2) The availability of new data can be translated into anticipatory knowledge. Certain actors systematically promote this process in order to cope with uncertainties and to install trust. Thus following these translations reveals in-depth knowledge on the role of uncertainties and trust in medicine.
Paper short abstract:
Illness is a state that affects not just an individual, but also his/her direct surroundings, and, albeit indirectly, the whole society. Therefore, the severe consequences of illness may be of cultural, social, economic and other nature, as well. Just like with other important, unpredictable phenomena that are independent of human action and control (e.g. weather conditions that affect agricultural societies), the human mind tends to cope with illness by trying to put it under control, and not only by scientific means. Folk narratives about healing with the help of alternative medicine are the best proof of that. These narratives play a significant role when it comes to eliciting the trust in alternative healers and methods, but they also induce distrust in conventional medicine. Such narratives are particularly popular in Serbian society, and can be heard in many different contexts: during everyday conversations with friends, accidental contacts with strangers, in the media, etc. Some of the main intentions of those who transmit these narratives are to emphasize the efficacy of alternative modes of treatment, to promote the ones who practice the alternative healing methods, and at last but not least, to persuade the public about veracity of the story. Special language strategies and a specific „rhetoric of truth“ is used here with the aim to induce trust.
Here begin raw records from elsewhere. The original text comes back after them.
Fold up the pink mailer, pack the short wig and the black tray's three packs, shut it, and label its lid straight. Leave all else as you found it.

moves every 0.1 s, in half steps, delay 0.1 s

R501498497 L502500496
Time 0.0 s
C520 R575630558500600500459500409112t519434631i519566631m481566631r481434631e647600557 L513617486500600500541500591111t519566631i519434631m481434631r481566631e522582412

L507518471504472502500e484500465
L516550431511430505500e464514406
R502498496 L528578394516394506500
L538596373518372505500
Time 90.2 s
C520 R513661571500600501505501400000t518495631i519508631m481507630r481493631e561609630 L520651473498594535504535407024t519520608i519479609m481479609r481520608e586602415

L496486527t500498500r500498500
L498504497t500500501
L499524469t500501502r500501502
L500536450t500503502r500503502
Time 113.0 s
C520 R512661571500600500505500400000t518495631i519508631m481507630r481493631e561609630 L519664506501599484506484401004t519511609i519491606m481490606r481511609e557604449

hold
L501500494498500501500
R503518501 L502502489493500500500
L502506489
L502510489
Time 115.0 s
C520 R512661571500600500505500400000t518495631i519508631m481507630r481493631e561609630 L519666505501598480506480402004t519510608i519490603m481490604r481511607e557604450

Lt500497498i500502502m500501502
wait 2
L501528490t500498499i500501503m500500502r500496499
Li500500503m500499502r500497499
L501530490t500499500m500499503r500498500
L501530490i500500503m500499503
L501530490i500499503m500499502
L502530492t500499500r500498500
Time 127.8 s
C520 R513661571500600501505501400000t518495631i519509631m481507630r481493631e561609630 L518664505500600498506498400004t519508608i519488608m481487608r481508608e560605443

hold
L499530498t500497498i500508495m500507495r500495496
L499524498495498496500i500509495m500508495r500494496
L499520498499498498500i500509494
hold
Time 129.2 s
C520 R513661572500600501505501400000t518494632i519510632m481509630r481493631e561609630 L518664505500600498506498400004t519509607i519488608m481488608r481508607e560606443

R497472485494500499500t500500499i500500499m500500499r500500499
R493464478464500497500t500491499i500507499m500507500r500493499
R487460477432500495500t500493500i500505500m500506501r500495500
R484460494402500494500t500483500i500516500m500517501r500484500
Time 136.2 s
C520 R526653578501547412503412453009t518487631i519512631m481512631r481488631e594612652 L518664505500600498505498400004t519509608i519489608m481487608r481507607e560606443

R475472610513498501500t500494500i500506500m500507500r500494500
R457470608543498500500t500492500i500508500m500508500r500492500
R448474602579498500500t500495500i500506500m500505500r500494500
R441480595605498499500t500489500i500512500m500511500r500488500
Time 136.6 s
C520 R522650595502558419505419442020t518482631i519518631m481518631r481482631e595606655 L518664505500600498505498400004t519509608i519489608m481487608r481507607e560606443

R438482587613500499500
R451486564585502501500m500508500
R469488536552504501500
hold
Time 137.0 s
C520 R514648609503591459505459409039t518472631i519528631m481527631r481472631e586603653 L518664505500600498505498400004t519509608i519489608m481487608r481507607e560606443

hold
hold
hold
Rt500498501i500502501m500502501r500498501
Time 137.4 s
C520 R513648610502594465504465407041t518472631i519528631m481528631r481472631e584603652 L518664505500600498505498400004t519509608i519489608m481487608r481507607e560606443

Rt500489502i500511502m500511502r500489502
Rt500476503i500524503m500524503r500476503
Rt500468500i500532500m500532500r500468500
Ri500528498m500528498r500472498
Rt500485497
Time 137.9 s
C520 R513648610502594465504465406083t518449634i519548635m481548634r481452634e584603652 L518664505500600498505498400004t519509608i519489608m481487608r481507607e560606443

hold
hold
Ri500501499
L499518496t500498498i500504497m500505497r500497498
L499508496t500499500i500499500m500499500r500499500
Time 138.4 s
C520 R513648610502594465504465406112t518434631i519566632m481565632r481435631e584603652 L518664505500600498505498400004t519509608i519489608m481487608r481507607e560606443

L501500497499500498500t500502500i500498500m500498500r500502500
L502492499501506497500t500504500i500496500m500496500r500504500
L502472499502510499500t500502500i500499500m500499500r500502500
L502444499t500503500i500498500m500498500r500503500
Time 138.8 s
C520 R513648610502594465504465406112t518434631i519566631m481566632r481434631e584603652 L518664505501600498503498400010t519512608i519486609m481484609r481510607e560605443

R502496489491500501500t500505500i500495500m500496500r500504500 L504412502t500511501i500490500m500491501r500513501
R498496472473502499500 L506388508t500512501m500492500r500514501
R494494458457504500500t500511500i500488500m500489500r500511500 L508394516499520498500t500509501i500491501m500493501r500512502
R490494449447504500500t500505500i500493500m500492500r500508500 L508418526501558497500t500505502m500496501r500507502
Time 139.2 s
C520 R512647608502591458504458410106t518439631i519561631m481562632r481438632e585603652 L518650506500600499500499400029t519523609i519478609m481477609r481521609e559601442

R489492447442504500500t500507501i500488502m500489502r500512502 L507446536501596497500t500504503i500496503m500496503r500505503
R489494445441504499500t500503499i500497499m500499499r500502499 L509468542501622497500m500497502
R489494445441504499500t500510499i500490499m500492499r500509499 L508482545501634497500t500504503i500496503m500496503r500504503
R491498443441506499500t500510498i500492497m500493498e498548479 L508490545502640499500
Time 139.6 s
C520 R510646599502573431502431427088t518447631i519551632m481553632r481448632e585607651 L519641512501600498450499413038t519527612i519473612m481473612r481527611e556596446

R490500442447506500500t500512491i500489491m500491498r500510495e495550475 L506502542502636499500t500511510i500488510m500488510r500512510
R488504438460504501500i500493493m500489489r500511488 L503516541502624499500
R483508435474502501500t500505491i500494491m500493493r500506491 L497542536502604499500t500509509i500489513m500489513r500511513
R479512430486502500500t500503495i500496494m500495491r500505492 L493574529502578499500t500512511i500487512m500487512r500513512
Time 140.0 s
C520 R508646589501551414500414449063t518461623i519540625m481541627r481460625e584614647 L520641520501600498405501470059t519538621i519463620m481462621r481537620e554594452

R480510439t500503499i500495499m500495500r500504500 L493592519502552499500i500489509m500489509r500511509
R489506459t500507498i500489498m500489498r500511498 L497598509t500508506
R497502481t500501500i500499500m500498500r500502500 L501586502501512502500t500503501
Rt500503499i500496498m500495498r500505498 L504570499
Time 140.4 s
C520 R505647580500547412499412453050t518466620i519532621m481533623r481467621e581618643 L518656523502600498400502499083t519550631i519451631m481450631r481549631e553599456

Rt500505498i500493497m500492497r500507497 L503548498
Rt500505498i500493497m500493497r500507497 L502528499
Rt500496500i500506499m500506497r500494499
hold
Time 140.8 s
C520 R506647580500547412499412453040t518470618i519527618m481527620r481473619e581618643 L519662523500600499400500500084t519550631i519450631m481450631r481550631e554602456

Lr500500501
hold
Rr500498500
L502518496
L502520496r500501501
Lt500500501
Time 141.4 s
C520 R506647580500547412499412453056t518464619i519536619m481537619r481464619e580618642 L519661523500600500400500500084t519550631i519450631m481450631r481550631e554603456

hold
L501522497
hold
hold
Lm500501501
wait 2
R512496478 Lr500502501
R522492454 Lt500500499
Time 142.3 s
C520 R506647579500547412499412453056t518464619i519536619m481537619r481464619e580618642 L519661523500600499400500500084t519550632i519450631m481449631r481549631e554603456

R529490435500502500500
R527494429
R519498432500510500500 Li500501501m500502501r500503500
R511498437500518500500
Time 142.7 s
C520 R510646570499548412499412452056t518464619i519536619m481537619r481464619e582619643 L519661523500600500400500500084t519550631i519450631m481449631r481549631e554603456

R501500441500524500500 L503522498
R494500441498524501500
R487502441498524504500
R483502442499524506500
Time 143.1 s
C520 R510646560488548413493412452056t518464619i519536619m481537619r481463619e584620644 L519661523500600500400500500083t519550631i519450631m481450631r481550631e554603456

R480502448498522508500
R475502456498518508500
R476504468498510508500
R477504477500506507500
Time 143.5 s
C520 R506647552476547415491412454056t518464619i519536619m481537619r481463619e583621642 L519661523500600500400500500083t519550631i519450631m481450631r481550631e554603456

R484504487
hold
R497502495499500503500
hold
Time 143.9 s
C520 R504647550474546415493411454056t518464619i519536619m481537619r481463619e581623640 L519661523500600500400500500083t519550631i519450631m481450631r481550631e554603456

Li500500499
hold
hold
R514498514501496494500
However, this does not imply that a person who transmits the narrative necessarily wants to trick others. Such narratives are very much appealing to people and circulate even among friends and relatives because they talk about the possibility of a complete recovery. In this paper I intend to analyze the narratives that I have collected in conversations with informants and in printed media. I will observe them in the sociocultural context of Serbian society and within the frames of the theories of narrative. I argue that the power of narrative is particularly evident and significant in this case, and that it may have deep implications for people’s lives.
Paper long abstract:
Illness is a state that affects not just an individual, but also his/hers direct surroundings and, albeit indirectly, the whole society. Just like with other important, unpredictable phenomena that are independent of human action and control, human mind tends to cope with illness by trying to put it under control, and not only by scientific means. Folk narratives about healing with the help of alternative medicine are the best proof of that. These narratives play a significant role when it comes to eliciting the trust in alternative healers and methods, but they also induce distrust in conventional medicine. Some of the main intentions of those who transmit these narratives are to emphasize the efficacy of alternative modes of treatment, to promote the ones who practice the alternative healing methods and to persuade the public about veracity of the story. However, this does not imply that a person who transmits this narrative wants necessarily to trick others. Such narratives are very much appealing to people and circulate even among friends and relatives because they talk about the possibility of a complete recovery. In this paper I intend to analyze the narratives that I have collected in conversations with informants and in printed media. I will observe them in the sociocultural context of Serbian society and within the frames of the theories of narrative. I argue that the power of narrative is particularly evident and significant in this case and that it may have deep implications on people's lives.